The cast is brimming with sci-fi and supernatural veterans from such TV staples as “Lost,” “The 4400” and “Firefly.” These actors all do a great job with what they’re given, but the writing is often so stale and predictable that no amount of acting aptitude could make their roles truly shine. That said, the veteran actors do all manage to at least counterbalance the writing, bringing their scenes to a moderately happy medium.

But then there are the other cast members. Morris Chestnut (Film’s “The Perfect Holiday”) hides his character Ryan Nichols’s inner struggle about as well as a palm tree hides an elephant, and his fake smile is so appalling — as well as legitimately terrifying in its largeness and whiteness — that it physically hurts the eyes and brain to behold.
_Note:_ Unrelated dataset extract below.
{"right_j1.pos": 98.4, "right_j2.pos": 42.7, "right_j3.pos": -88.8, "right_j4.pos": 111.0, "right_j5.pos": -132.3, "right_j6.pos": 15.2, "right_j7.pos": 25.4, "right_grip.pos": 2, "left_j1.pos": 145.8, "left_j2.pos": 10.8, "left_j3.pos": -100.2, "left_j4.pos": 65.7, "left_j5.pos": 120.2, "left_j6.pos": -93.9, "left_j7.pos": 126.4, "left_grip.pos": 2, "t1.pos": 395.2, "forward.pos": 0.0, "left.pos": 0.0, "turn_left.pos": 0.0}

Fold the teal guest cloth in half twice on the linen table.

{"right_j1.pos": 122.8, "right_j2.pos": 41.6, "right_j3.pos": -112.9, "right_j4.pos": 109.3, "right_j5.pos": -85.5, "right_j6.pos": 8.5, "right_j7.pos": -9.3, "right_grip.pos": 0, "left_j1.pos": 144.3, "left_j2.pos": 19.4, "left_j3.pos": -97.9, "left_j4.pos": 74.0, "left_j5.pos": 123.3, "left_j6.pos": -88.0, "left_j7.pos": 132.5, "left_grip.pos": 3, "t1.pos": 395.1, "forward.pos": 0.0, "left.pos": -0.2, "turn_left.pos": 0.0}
Other mediocre-at-best acting jobs are performed by Logan Huffman (“America”), who plays Erica’s son Tyler, and relative newcomer Jesse Wheeler as Tyler’s best friend Brandon. It shouldn’t be that hard for angsty teens to act like angsty teens — but apparently it is.

It’s bad enough that line delivery from some cast members sounds straight out of a first read-through, but the writers had to make the dialogue exceedingly predictable as well. It wasn’t difficult to predict the next three lines verbatim in most scenes, taking away all the impact the more profound statements were intended to have.

And this predictability was not unique to the lines themselves — it infected the pilot’s plot as well. With perhaps one exception, there were no major twists or turns. Considering “V” is a remake, there must certainly be some adherence to the framework of the original, but the updated version has no excuse to lull onward so formulaically. Many scenes feel far too drawn out specifically because it’s clear exactly where the intended suspense is heading. And when you know something potentially epic is going to happen, you want the show to hurry up and get there.

So yes, finally it must be noted that some very epic stuff does happen in “V.” Maybe only half the cast really shines, maybe the dialogue is stilted and predictable and maybe the plot follows a well-worn formula — that can all be glanced over (mostly) when one considers the show’s undeniable cool. The spaceships and other alien technologies are breathtakingly portrayed, even on a small screen. The clean, modern, peaceful-yet-evil vibe of the visitors is executed flawlessly; they are every sci-fi junkie’s fantasy. And “V” succeeds where ABC’s other new supernatural endeavor “FlashForward” has been recently failing: The epic nature of the visitors’ arrival and impact on humanity is not diminished by the show’s focus on a select few characters.

When a classic sci-fi premise meets great sci-fi actors, you ought to get a must-see sci-fi show. Instead, predictable and stale writing has brought a promising premise down from orbit and crashed it into Earth. And while the explosion may be entertaining for a while, we’ve all seen explosions before.